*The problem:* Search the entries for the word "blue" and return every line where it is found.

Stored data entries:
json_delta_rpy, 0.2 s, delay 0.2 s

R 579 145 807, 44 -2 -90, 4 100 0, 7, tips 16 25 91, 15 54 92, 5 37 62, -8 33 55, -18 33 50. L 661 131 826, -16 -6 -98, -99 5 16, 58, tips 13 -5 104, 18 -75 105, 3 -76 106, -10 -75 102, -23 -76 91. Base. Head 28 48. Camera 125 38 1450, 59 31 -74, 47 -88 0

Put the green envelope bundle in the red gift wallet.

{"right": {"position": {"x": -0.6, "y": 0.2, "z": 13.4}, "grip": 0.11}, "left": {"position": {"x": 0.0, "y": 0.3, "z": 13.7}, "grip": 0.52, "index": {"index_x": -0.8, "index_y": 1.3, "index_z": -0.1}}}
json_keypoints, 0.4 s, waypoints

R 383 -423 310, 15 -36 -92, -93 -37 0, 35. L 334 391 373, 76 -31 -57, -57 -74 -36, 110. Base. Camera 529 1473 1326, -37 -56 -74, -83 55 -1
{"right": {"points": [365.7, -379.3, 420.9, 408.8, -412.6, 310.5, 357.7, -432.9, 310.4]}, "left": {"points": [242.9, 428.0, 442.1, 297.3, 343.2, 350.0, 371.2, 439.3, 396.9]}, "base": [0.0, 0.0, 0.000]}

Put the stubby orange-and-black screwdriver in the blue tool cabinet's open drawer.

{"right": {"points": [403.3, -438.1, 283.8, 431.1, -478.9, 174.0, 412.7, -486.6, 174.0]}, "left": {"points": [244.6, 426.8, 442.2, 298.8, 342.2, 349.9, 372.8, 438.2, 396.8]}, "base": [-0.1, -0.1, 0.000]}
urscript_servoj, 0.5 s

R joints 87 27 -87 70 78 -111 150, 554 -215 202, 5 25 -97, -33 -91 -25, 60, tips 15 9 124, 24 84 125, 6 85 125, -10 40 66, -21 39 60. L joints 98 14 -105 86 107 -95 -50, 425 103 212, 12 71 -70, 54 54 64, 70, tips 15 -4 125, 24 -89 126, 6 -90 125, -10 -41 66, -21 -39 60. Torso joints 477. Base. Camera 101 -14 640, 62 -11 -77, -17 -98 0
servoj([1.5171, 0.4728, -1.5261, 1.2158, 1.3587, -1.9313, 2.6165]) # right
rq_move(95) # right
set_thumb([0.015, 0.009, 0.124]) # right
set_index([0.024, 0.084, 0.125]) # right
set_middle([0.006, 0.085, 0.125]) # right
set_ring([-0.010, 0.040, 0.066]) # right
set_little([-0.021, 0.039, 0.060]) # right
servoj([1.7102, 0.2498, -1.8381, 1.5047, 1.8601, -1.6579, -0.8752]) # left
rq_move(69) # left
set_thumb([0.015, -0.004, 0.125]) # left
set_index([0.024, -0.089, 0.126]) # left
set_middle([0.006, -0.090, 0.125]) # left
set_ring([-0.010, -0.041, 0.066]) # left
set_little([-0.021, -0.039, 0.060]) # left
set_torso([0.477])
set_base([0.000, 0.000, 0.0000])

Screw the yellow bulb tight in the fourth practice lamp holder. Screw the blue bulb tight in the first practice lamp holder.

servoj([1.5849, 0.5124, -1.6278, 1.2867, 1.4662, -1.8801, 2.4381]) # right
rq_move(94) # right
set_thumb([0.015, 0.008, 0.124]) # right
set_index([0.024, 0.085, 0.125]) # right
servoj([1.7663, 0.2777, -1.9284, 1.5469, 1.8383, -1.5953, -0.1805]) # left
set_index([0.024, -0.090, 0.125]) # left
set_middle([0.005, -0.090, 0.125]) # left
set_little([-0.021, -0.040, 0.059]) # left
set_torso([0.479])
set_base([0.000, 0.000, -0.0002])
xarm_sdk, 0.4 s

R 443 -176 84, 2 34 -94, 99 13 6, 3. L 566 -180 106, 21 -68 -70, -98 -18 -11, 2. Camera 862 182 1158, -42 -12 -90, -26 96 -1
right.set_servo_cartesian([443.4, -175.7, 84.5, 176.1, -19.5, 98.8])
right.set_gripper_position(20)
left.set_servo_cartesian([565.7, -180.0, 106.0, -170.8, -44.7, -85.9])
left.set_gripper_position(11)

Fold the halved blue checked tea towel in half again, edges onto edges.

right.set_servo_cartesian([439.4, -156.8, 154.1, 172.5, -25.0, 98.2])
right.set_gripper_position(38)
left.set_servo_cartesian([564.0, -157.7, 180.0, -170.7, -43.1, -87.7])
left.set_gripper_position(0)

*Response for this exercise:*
Put the stubby orange-and-black screwdriver in the blue tool cabinet's open drawer.
Screw the yellow bulb tight in the fourth practice lamp holder. Screw the blue bulb tight in the first practice lamp holder.
Fold the halved blue checked tea towel in half again, edges onto edges.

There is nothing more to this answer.